In the following examples, the dollar sign
("$") represents the shell prompt. The text
after the dollar sign represents the command line. Lines have been wrapped for
improved readability, and the back slash
("\") is used to indicate a wrapped line.
The most basic filtering involves looking at specific traffic over
a specific time. For example:
$ rwfilter --start-date=2003/02/19:00 --end-date=2003/02/19:23 \
--proto=6 --pass-destination=tcp-in.rw
creates a file, tcp-in.rw containing all incoming
TCP traffic on February 19, 2003. The --start-date and
--end-date switches select which files to examine. The --proto
switch partitions the flow records into a pass stream (records whose
protocol is 6---that is, TCP) and a fail stream (all other records).
The --pass-destination switch (often shortened to --pass)
tells rwfilter to write the records that pass the --proto test
to the file tcp-in.rw.
The tcp-in.rw file contains SiLK Flow data in a binary
format. To examine the contents, use the command
rwcut(1). This query only selects incoming traffic
because the silk.conf(5) configuration file at most
sites tells rwfilter to look at incoming traffic unless an explicit
--type switch is given.
The following query gets all TCP traffic (for the default class)
for February 19, 2003.
$ rwfilter --type=all --start-date=2003/02/19 \
--proto=6 --pass-destination=alltcp.rw
Note the addition of --type=all. This query also relies on
the default behavior of --start-date to consider a full day's worth
of data when no hour is specified.
The above query gets all traffic for the default class. If your
silk.conf file has a single class, that query captures all of it. For
silk.conf files that specify multiple classes, the following gets all
TCP traffic for February 19, 2003:
$ rwfilter --flowtypes=all/all --start-date=2003/02/19 \
--proto=6 --pass-destination=alltcp.rw
To get all non-TCP traffic, there are two approaches.
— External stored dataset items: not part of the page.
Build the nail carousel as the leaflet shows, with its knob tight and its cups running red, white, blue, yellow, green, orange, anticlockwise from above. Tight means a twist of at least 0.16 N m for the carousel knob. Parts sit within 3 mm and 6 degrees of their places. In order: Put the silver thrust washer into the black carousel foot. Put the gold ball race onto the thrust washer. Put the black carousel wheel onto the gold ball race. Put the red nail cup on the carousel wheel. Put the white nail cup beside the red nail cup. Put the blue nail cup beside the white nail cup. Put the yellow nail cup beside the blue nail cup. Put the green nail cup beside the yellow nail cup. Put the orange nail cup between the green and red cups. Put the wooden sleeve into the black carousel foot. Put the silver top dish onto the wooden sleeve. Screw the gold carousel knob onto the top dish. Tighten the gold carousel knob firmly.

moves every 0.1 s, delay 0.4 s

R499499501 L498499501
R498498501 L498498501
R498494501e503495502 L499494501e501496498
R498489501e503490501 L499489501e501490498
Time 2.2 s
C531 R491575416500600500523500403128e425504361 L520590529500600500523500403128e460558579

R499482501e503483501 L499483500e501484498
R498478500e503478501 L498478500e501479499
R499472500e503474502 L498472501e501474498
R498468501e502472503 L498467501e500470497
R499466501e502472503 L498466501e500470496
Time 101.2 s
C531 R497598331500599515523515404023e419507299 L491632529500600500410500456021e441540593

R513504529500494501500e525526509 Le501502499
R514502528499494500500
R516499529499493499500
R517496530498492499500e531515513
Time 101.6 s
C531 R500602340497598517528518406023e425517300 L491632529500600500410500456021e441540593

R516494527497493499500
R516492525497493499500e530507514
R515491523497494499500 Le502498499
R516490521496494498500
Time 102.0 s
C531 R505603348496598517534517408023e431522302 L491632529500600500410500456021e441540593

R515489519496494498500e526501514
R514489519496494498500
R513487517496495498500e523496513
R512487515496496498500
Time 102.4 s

rwfilter does not supply a way to choose a negated set of protocols,
but you can choose all protocols other than TCP:
$ rwfilter --start-date=2003/02/19:00 --end-date=2003/02/19:23 \
--proto=0-5,7-255 --pass-destination=non-tcp.rw
The other approach is to use the --fail-destination switch
(often shortened to --fail) that contains the records that failed one
or more of the partitioning test(s):
$ rwfilter --start-date=2003/02/19:00 --end-date=2003/02/19:23 \
--proto=6 --fail-destination=non-tcp.rw
To print information about the number of flow records that pass a
filter, use --print-volume-statistics. This can be combined with
other output switches.
$ rwfilter --start-date=2003/02/19:00 --end-date=2003/02/19:23 \
--proto=6 --print-volume-stat --pass-destination=tcp-in.rw
| Recs| Packets| Bytes| Files|
Total| 515359| 2722887| 1343819719| 180|
Pass| 512071| 2706571| 1342851708| |
Fail| 3288| 16316| 968011| |
If you want to see the number of records in a file produced by
rwfilter, or to remind yourself how a file was created, use
rwfileinfo(1):
$ rwfileinfo tcp-in.rw
tcp-in.rw:
format(id) FT_RWGENERIC(0x16)
version 16
byte-order littleEndian
compression(id) lzo1x(2)
header-length 208
record-length 52
record-version 5
silk-version 2.4.0
count-records 512071
file-size 8576160
command-lines
1 rwfilter --start-date=2003/02/19:00 --end-date=2003/02/19:23 \
--proto=6 --print-volume-stat --pass-destination=tcp-in.rw
Once a file is written, rwfilter can process the file
again. Traffic on port 25 is most likely email (SMTP) traffic. To split the
email traffic from the other traffic, use:
$ rwfilter --aport=25 --pass=mail.rw --fail=not-mail.rw tcp-in.rw
This command puts traffic where the source or destination port was
25 into the file mail.rw, and all other traffic into the file
not-mail.rw. The --fail-destination is an effective way to
reverse the sense of a test. For example, to remove traffic on port 80 from
the not-mail.rw file, run the command:
$ rwfilter --aport=80 --fail=not-mail-web.rw not-mail.rw
To verify that the not-mail-web.rw file does not contain
any traffic on ports 25 or 80, you can use the --print-statistics
switch and see that 0 records pass:
$ rwfilter --aport=25,80 --print-stat not-mail-web.rw
Files 1. Read 54641. Pass 0. Fail 54641.
The file maintains a history of the commands that created it:
$ rwfileinfo not-mail-web.rw
not-mail-web.rw:
format(id) FT_RWGENERIC(0x16)
version 16
byte-order littleEndian
compression(id) lzo1x(2)
header-length 364
record-length 52
record-version 5
silk-version 2.4.0
count-records 54641
file-size 762875
command-lines
1 rwfilter --start-date=2003/02/19:00 --end-date=2003/02/19:23 \
--proto=6 --print-volume-stat --pass-destination=tcp-in.rw
2 rwfilter --aport=25 --pass=mail.rw --fail=not-mail.rw \
tcp-in.rw
3 rwfilter --aport=80 --fail=not-mail-web.rw not-mail.rw
The following finds all outgoing traffic from February 19, 2003,
going to an external email server. Traffic going to a server contacts that
server on its well-known port, and the flow record's destination port should
hold that well-known port:
$ rwfilter --type=out --start-date=2003/02/19 --print-volume-stat \
--dport=25 --proto=6
To limit the result to completed connections, select flow records
that contain at least three packets, use the --packets switch with an
open-ended range:
$ rwfilter --type=out --start-date=2003/02/19 --print-volume-stat \
--dport=25 --proto=6 --packets=3-
To limit the search to a particular internal CIDR block,
10.1.2.0/24, there are three different IP-partitioning switches you can use.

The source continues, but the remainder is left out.